For mice, the Goliath of lung cancer has a vanquisher in the form of a tiny David.
In a study published in the November issue of Cancer Research, Yale biology researchers Frank J. Slack and Andrea Kasinski revealed that short strands of microRNA, non-coding RNA inhibiting protein translation, were successful in both preventing and curing lung adenocarcinoma in mice. The research is the first to propose that, in a clinical trial using mice, microRNA can be used as a therapeutic to suppress the activation and expression of oncogenic, or cancer-causing, proteins.
“I think this is incredibly promising,” said Roy Herbst, chief of medical oncology at the Yale School of Medicine, who did not participate in the research. Lung cancer, one of the most aggressive cancers, was previously deemed incurable, he said. However, Slack and Kasinski were able to prevent further growth of these tumors in mice subjects.
“The tumors just melted away,” Herbst said.
In preparing the study, the researchers induced lung cancer in mice caused by mutations in the genes KRAS and p53. The p53 gene is mutated in over 50 percent of all cancers and serves as a “springboard” for cancer aggravation, Kasinski said. Ordinarily, wild-type, or unmutated, p53 acts as a tumor suppressor by “turning on” certain genes in its signaling pathway. In this pathway lies miR-34, a microRNA molecule that inhibits the growth of oncogenes. Mutated p53, however, causes miR-34 to be expressed in lower quantities, resulting in these oncogenes’ uncontrolled division. Kasinski and Slack hoped to demonstrate that delivering miR-34 directly to their subjects’ infected lung tissue would prevent this division by restoring part of p53 activity, Kasinski said.
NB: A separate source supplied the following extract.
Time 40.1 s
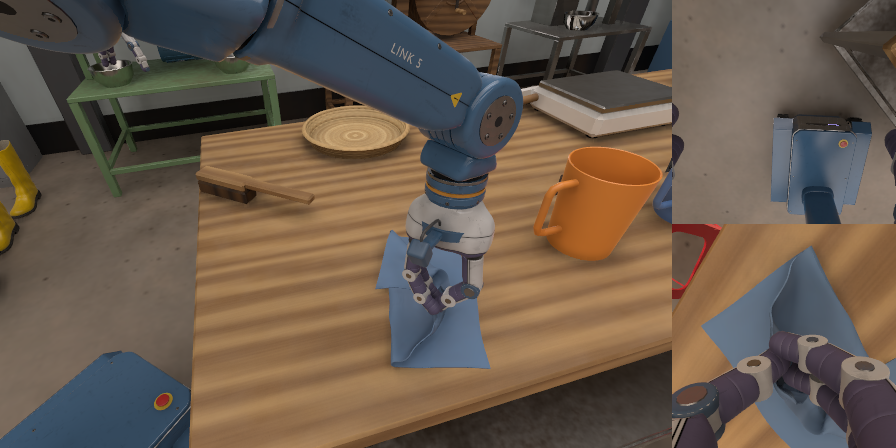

Slack and Kasinski said their research included two studies conducted on the effects of miR-34. In both, miR-34 was delivered to cancerous cells using a virus. During the first study, miR-34 was delivered to the mice at the same time the researchers initiated the lung cancer. Although they are still unsure of what miR-34 does on a molecular level, the research team concluded that the therapy prevented the cancer from forming.
In the second test, the cancer was initiated first and allowed to develop for 10 weeks before the miR-34 was delivered. When the miR-34 was delivered, the tumor stopped growing, Kasinski said. The miR-34 turned part of the p53 pathway back on, presumably enough to prevent the lung cancer from either occurring or further developing.
“I was surprised that we saw such a dramatic effect,” Slack said. “When we showed the result to lung oncologists, they were amazed … We were able to prevent the tumors from forming.”
Research on the regulatory nature of microRNA is relatively new, and its role as a regulatory nature dates back only 12 years, Slack said. He added that more research needs to be done to determine if other microRNA molecules are better for cancer prevention.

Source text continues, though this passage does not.